Member of the National Assembly
- In office 2008–2021

Personal details
- Born: 8 May 1965 (age 60) Yerevan, Armenian SSR
- Party: Independent

= Naira Zohrabyan =

Armenian politician

Naira Zohrabyan (born 8 May 1965) is an Armenian politician who was a member of the National Assembly of Armenia for the Prosperous Armenia party.

She stood for her party to become the Mayor of Yerevan at the 2018 Yerevan City Council election. She refused to attend a televised debate. She came a very distant second behind Hayk Marutyan.

== Biography ==
Naira studied in Yerevan School 21. In 1987 she graduated from the Yerevan Fine Arts and Theatre Institute, with a degree in Drama Studies.

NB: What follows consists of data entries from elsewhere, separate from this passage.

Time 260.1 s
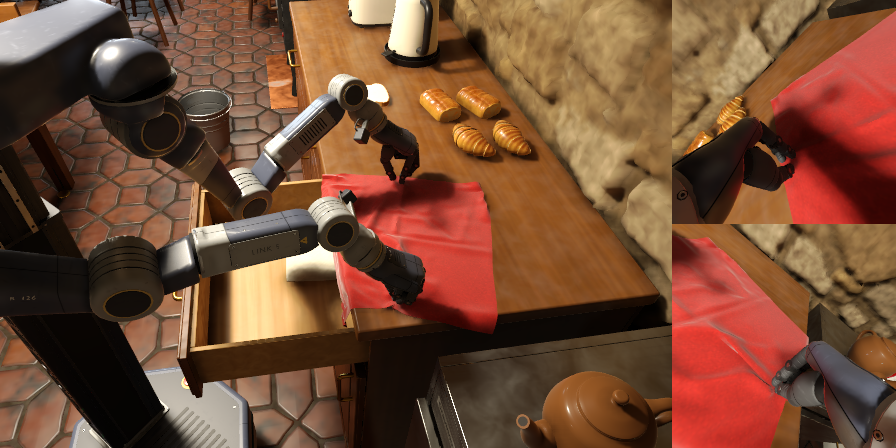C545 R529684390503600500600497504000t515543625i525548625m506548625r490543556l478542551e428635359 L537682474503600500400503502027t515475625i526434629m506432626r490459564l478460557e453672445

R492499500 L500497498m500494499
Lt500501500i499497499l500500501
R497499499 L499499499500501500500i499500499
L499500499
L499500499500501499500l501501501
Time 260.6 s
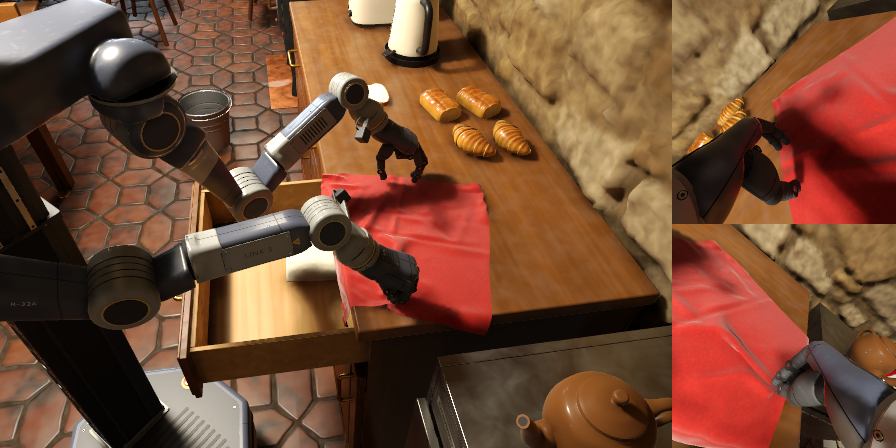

From 1989 to 2006 she was a political analyst in Haykakan Zhamanak daily.

== Career ==
She previously served as a Representative of the Parliamentary Assembly of the Council of Europe and was the former Head of the Standing Committee on European Integration.

In December 2020, Parliament removed Zohrabyan from her position as Chair of the Human Rights Committee over her remarks made earlier in December addressed to Prime Minister of Armenia, Nikol Pashinyan.

In January 2021, at a meeting held by the Armenian government in the parliament, Pashinyan stated in response to a question from Zohrabyan in regard to the Battle of Shusha, that "there was no option in the whole negotiation process to prevent the Azerbaijani refugees from returning to Shusha," adding that before the Armenian forces seized control of Shusha in 1992, "90% or more of the city's residents were Azerbaijanis." These statements created a resonance in the country, with political figures including Aram Sargsyan, Mikayel Minasyan and Zaruhi Postanjyan, criticising Pashinyan. At a briefing, local journalists asked the MPs representing My Step Alliance, which is led by Pashinyan, whether or not they had "any doubts" of Shusha being "an Armenian city," though left the briefing without answering the question. On 3 December 2020, Deputy Head of the Shushi Province, Samvel Harutyunyan, stated that about 4,500 Armenians were displaced from Shusha.

On the land mine situation in Nagorno-Karabakh, Representative of the leader of Nagorno-Karabakh on special assignments Boris Avagyan claimed that HALO Trust handed over minefield maps to Turkish special services, which, in his opinion, helped Azerbaijan's successful military operations during the second Nagorno-Karabakh war in the autumn of 2020. Ayvagyan claimed that under the pretext of studying dangerous areas, this organization carried out reconnaissance work throughout the territory of Nagorno-Karabakh. Zohrabyan supported these claims. HALO Trust said the accusation was "an absolute lie".

== Personal life ==
Naira Zohrabyan is the widow of Samvel Mkrtchyan. She has one daughter.